Cisco Talos: VPNFilter malware capable of stealing data, infecting IoT endpoints

Malware dubbed “VPNFilter” that initially targeted small-office, home routers and network-attached (NAS) storage boxes is spreading globally and affecting more devices than previously thought, extending its reach to endpoint Internet of Things (IoT) devices and into networks to which they are connected, Cisco Talos researchers said Wednesday.

The malware–revealed by Cisco Talos in a blog post on May 23–is targeting more makes and models of Internet connected devices than initially thought, according to a new report.

VPNFilter was first believed to have compromised more than 500,000 devices in 54 countries but primarily in the Ukraine, with capabilities to monitor network traffic, lift website credentials or render a device unusable. Further research reveals that VPNFilter is more widespread and has additional capabilities–including the ability to deliver exploits to endpoints, steal data from networks and brick devices in more ways than one, the company said in a blog post.

The VPNFilter malware affects many more brands of broadband routers than initially believed, Cisco’s Talos research group reported.

The post on Wednesday provided an update on the malware after Cisco raised an early alarm about VPNFilter in May. The post was updated after conferring with partners and further research, Cisco said.

“These new discoveries have shown us that the threat from VPNFilter continues to grow,” according to the post. “In addition to the broader threat surface found with additional targeted devices and vendors, the discovery of the malware’s capability to support the exploitation of endpoint devices expands the scope of this threat beyond the devices themselves, and into the networks those devices support.”

Expanded capabilities

If a bad actor executes the malware successfully, they could deploy any desired additional capability into the environment to support their goals, including rootkits, data extraction and destructive malware, researchers concluded.

Cisco Talos updated the list of manufacturers with edge devices affected by the malware to include those offered by ASUS, D-Link, Huawei, Ubiquiti, UPVEL, and ZTE. The list also includes new devices from Linksys, MikroTik, Netgear and TP-Link–vendors already believed to be affected. Cisco network devices so far remained unaffected, according to researchers.

Researchers initially described the malware in three stages, each of which had their own purpose. Stage 1 is used to gain a persistent foothold and enable the deployment of the stage 2 malware. The second stage resides in memory and won’t survive a reboot. It includes the usual capabilities of an intelligence-collection platform, such as file collection, command execution, data exfiltration and device management.
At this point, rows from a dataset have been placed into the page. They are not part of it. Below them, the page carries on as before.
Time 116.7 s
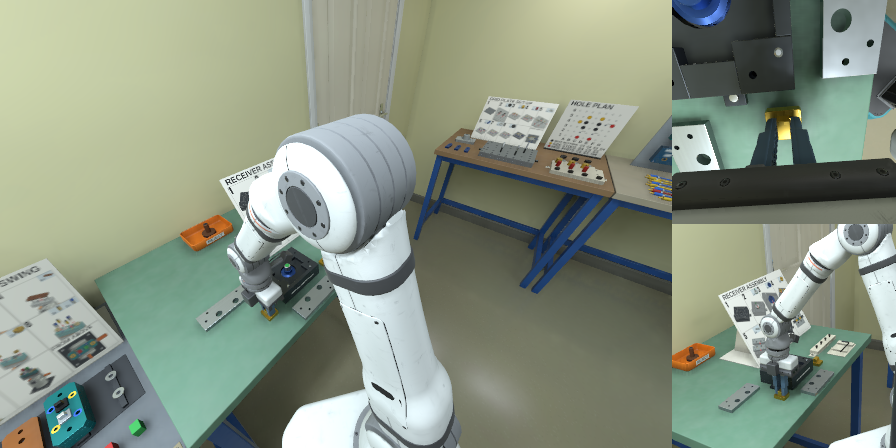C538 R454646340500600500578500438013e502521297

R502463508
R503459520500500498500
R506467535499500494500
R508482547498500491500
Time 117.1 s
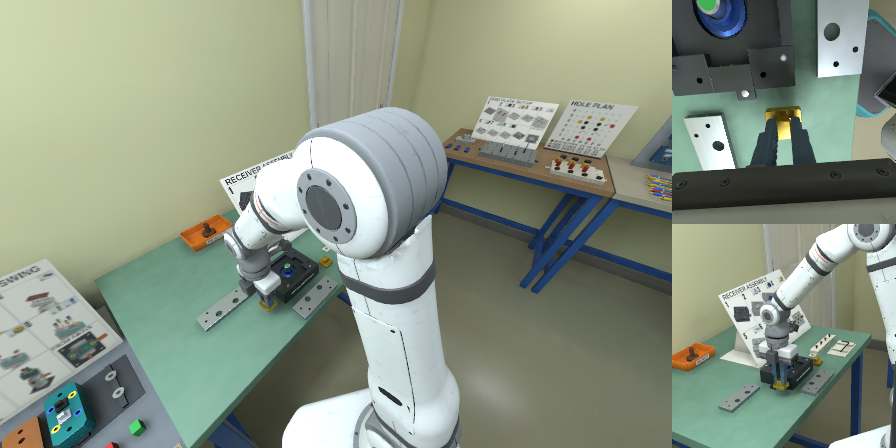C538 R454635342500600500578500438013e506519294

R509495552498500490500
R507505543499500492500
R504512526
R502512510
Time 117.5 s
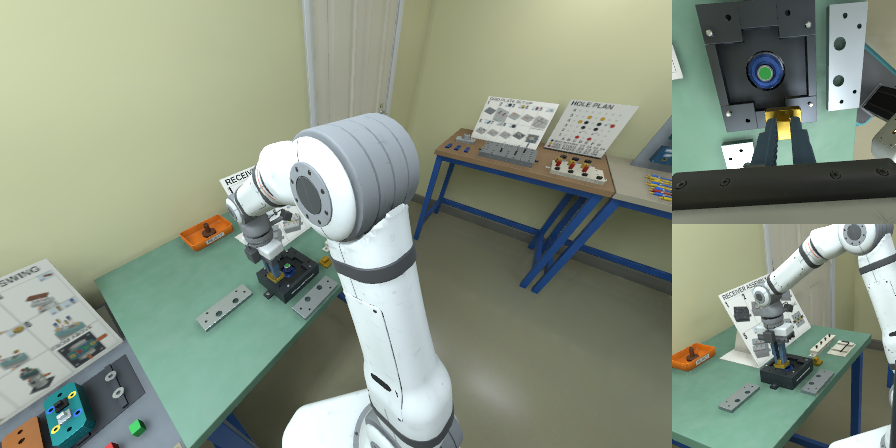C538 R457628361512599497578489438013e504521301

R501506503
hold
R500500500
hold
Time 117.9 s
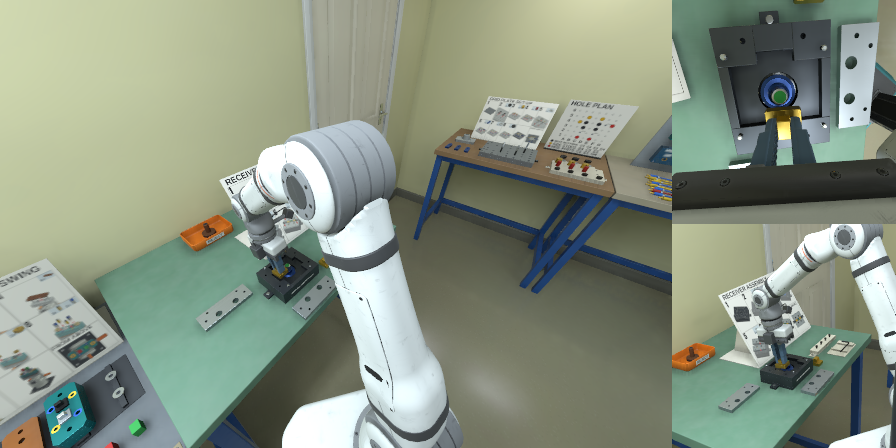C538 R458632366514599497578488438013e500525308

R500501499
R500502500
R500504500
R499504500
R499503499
Some versions also include a self-destruct capability that overwrites a critical portion of the device’s firmware and reboots the device, rendering it useless.

Cisco Talos earlier believed that stage 3 of the malware merely include plug-ins that add functionality to stage 2. It’s now known that Stage 3 also has a new more dangerous module that injects malicious content into Web traffic as it passes through a network device, information researchers didn’t know at the time of their initial revelation of the malware, they said.
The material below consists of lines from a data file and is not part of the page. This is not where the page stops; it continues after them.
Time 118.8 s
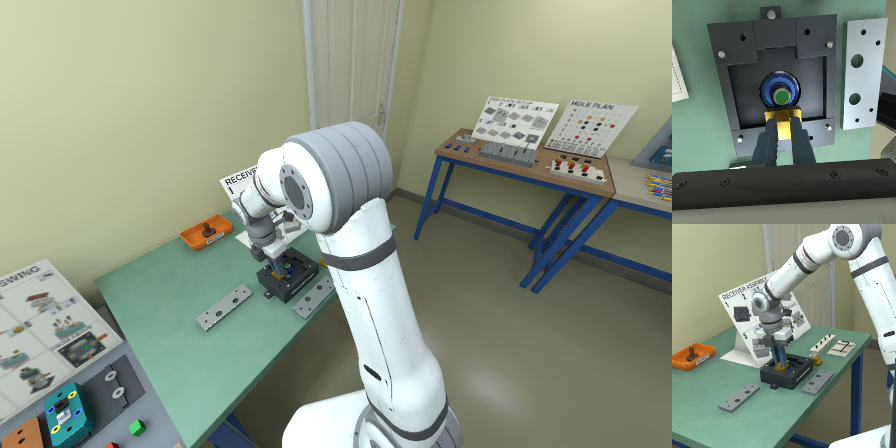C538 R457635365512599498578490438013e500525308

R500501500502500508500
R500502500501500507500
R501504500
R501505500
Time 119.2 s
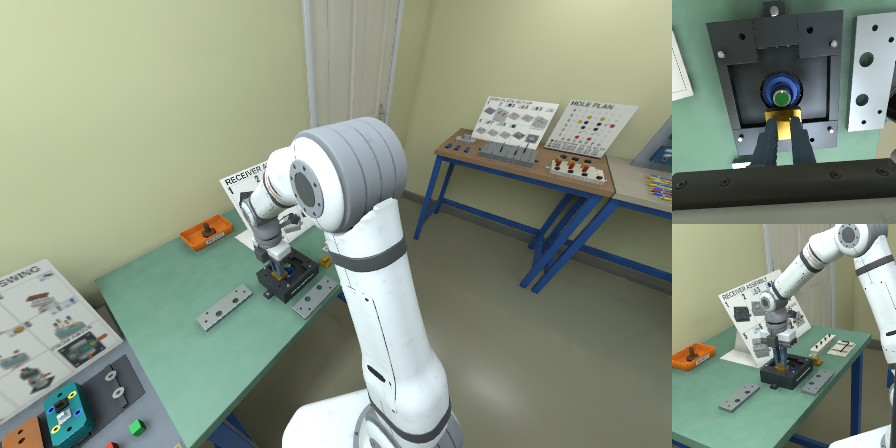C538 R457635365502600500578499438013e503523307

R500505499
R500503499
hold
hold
“The new module allows the actor to deliver exploits to endpoints via a man-in-the-middle capability (e.g. they can intercept network traffic and inject malicious code into it without the user’s knowledge),” according to the Cisco Talos. “With this new finding, we can confirm that the threat goes beyond what the actor could do on the network device itself, and extends the threat into the networks that a compromised network device supports.”

Stage 3 can also disable the device

Researchers also discovered another stage 3 modules that allows stage 2 modules to disable a device, removing any traces of VPNFilter malware from the device and bricking it. They provide a detailed analysis of the module, which they call “dstr,” in the blog post.

With VPNFilter is proving to have far wider scope than previously believed, it’s beginning to raise an alarm among networking companies. Mounir Hahad, head of Juniper Threat Labs at Cisco rival Juniper Networks–which, along with Cisco Talos, is a member of the Cyber Threat Alliance–also weighed in to stress critical nature of the latest capabilities to be discovered.

“The ability to infect endpoints introduces a new variable and the clean-up process is more involved than just rebooting routers,” he wrote in a blog post published Wednesday. “Any exploit could have been used by the threat actors to target the computers behind infected routers.”

Hahad said researchers also aren’t convinced that they yet know the entire list of devices vulnerable to the malware, and believe more will be added as they discover more infected devices. To mitigate the potential effects of VPNFilter, he outlined several recommendations for anyone with devices in the current list.

“Make sure you have an updated anti-virus software running on your end points,” Hahad said. “Make sure your systems are up to date with any security patches. [And] enable two-factor authentication on all online accounts that support it.”

Attacks on home routers have become more common, as malware authors look for easy targets and pick low hanging fruit among the population of Internet connected devices. Vulnerabilities in families of routers by LinkSys, NetGear and others provide fodder for hackers to take control of those devices and assemble armies of compromised systems to launch denial of service attacks or spam campaigns.